Sold for £670,000: the first view of England's geography
Friday, 16 March 2007
A rare copy of the first printed atlas of England and Wales sold for £669,600 at auction yesterday.
The atlas was completed in 1579 - but printing was delayed until 1590 to prevent the Spanish getting information about the English coastline. It is a landmark in Elizabethan cartography, mapping England and Wales in their entirety for the first time. It was created by a surveyor called Christopher Saxton, who was born in Dunningley, West Yorkshire.
The atlas is bound with a rare set of five maps by the Italian cartographer, Giovanni Battista Boazio. They illustrate Sir Francis Drake's expedition to the West Indies and America between 1585 and 1586, and include a view of St Augustine, in Florida, which is the earliest printed plan of any city in the US.
The auction at Sotheby's was part of the sale of the library of the Earls of Macclesfield. The identity of the purchaser of the Elizabethan atlas was not revealed by the auction house yesterday.
Sotheby's travel book and map expert, Richard Fattorini, said the map was remarkably accurate: "Saxton used trigonometry to calculate the distances between two sites. He had lots of people helping him.

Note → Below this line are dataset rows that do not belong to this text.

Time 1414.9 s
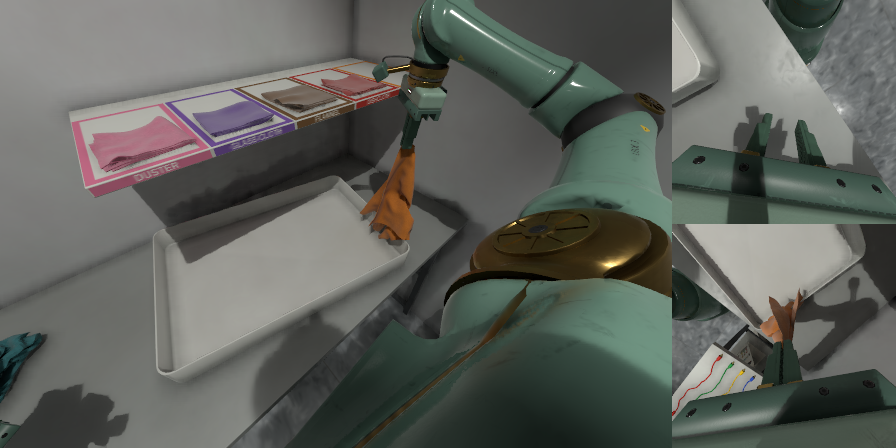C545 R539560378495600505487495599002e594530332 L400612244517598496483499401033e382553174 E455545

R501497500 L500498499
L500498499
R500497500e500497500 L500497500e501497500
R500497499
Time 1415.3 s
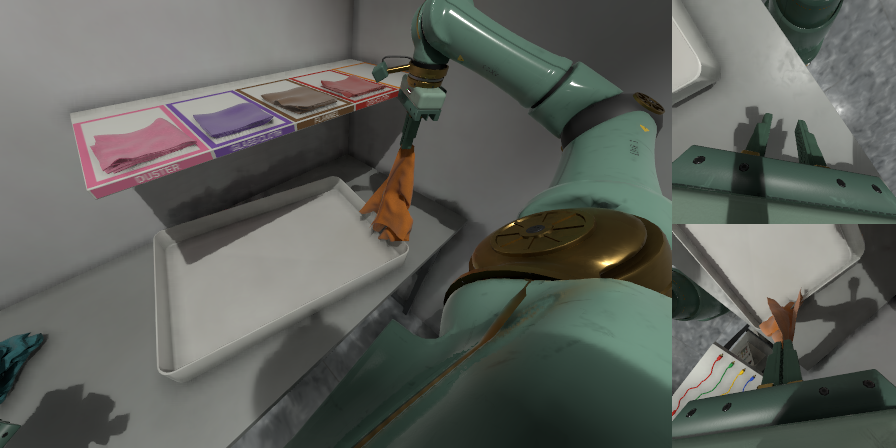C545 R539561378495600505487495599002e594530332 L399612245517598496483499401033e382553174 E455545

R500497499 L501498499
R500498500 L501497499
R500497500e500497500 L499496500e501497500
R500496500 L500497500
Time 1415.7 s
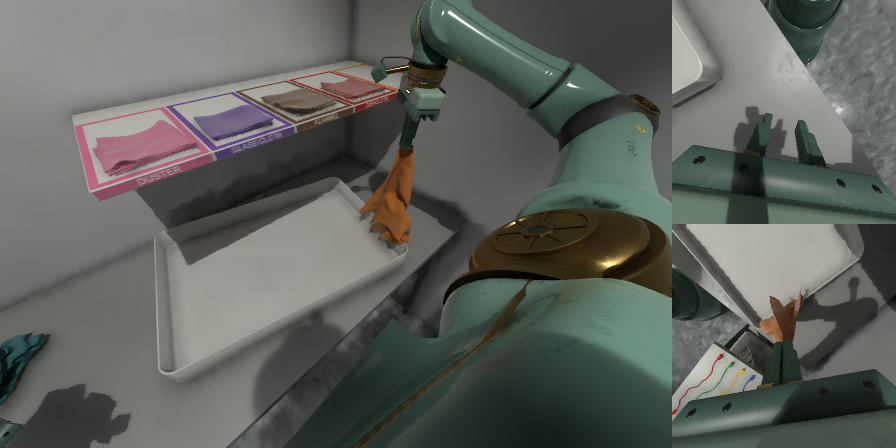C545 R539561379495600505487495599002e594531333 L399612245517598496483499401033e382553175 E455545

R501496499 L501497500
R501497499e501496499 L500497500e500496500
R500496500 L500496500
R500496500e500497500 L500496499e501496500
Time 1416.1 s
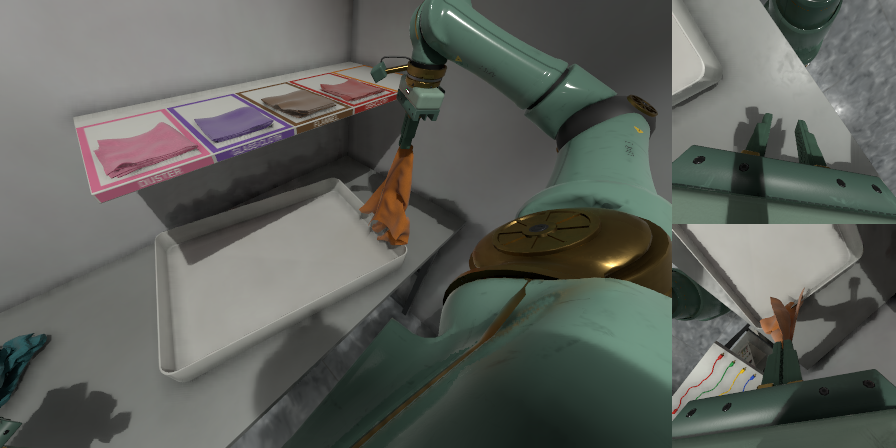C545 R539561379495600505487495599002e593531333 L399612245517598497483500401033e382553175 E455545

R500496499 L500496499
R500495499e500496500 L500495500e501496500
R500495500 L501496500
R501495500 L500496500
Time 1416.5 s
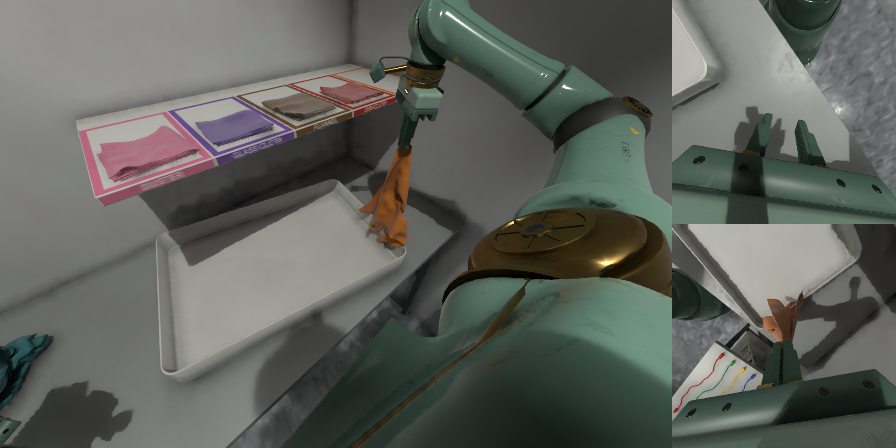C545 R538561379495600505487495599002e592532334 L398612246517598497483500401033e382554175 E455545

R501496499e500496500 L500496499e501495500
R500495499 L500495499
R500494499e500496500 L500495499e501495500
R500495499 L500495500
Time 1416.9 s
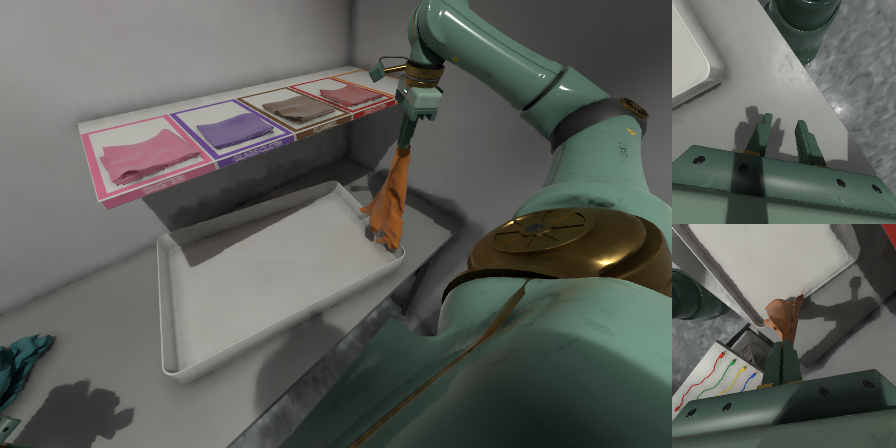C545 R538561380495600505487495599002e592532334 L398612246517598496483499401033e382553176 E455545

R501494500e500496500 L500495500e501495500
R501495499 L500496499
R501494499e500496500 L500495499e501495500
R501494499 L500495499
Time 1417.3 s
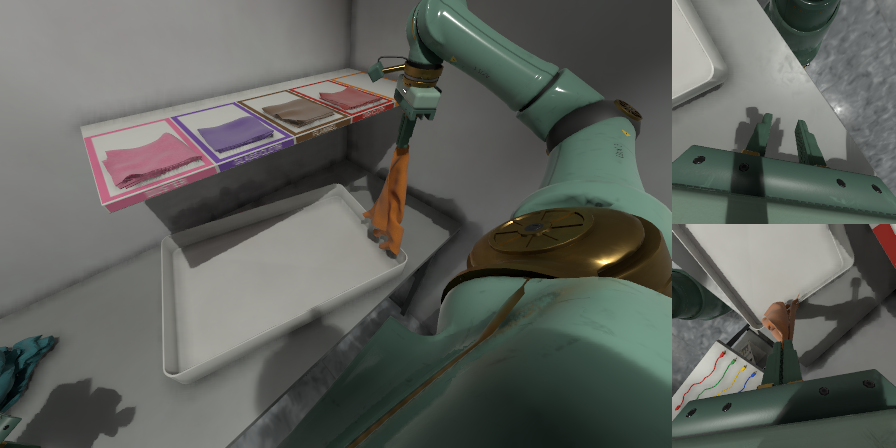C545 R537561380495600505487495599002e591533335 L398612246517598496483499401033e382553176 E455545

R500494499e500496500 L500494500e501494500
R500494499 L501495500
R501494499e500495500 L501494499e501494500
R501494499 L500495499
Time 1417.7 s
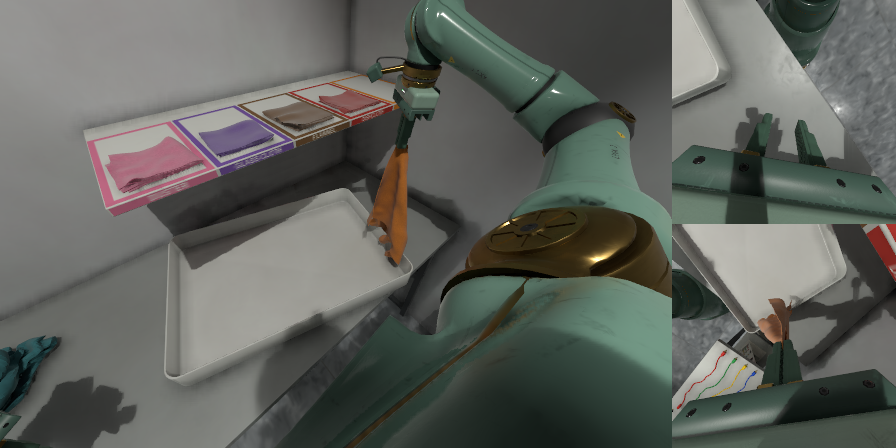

"Queen Elizabeth I gave him a document he could show to any nobleman or gentleman to say she commanded them to help him."
Although none of Saxton's notes survive to tell exactly how he created the maps, it is believed he often relied on locals to take him to a vantage point, from where they pointed out towns and villages.
Mr Fattorini said: "It was an amazing achievement in six years to produce all this."
Some areas of the atlas are not so accurate, Mr Fattorini said: "Cornwall is slightly crooked, but he tweaked it to fit it on the page. We are not sure if he got it wrong or if he just... tweaked it and thought no one else would know."
The atlas was bought by an anonymous telephone bidder. The price was the highest ever paid for a volume of Saxton's first printed Atlas of England and Wales, which was the first atlas of any country to map individual counties.
The last copy of the Saxton Atlas of England and Wales which was bound with a set of Boazio charts was auctioned for £1,100 by Christie's London more than 50 years ago.
It was the ninth sale which Sotheby's has held from the library of the Earls of Macclesfield and raised the largest total - £3.9m. The total from the nine sales is £20.3m, making it the most valuable library that Sotheby's London book department has ever sold.